A study published in the journal Brain Research investigated the effect of tipiracil hydrochloride (TPI), a selective inhibitor of thymidine phosphorylase (TP), on brain tissue damage in rats subjected to ischemia/reperfusion (I/R) injury. The research, conducted by scientists at the University of Tokyo, found that TP expression is increased in neurons under I/R conditions.
The study involved 40 adult male Sprague-Dawley rats, divided into four groups: sham, I/R control, I/R treated with low-dose TPI (10 mg/kg), and I/R treated with high-dose TPI (30 mg/kg). TPI was administered intraperitoneally 30 minutes before the induction of I/R injury via middle cerebral artery occlusion for 2 hours, followed by 24 hours of reperfusion.

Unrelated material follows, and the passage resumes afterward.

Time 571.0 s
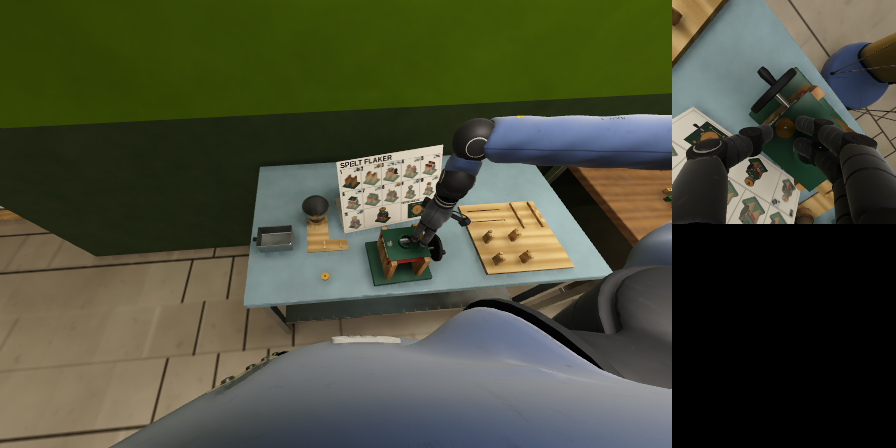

Results showed that TPI treatment significantly reduced infarct volume and improved neurological deficit scores compared to the I/R control group. The high-dose TPI group exhibited a 45% reduction in infarct volume (p < 0.01) and a 38% improvement in neurological scores (p < 0.05). Additionally, TPI decreased oxidative stress markers (malondialdehyde levels) and increased antioxidant enzyme activity (superoxide dismutase and glutathione peroxidase).
The researchers concluded that TPI exerts neuroprotective effects against I/R injury by inhibiting TP activity, reducing oxidative stress, and suppressing apoptosis. These findings suggest that TPI could be a potential therapeutic agent for stroke treatment, though further studies are needed to confirm its efficacy in humans.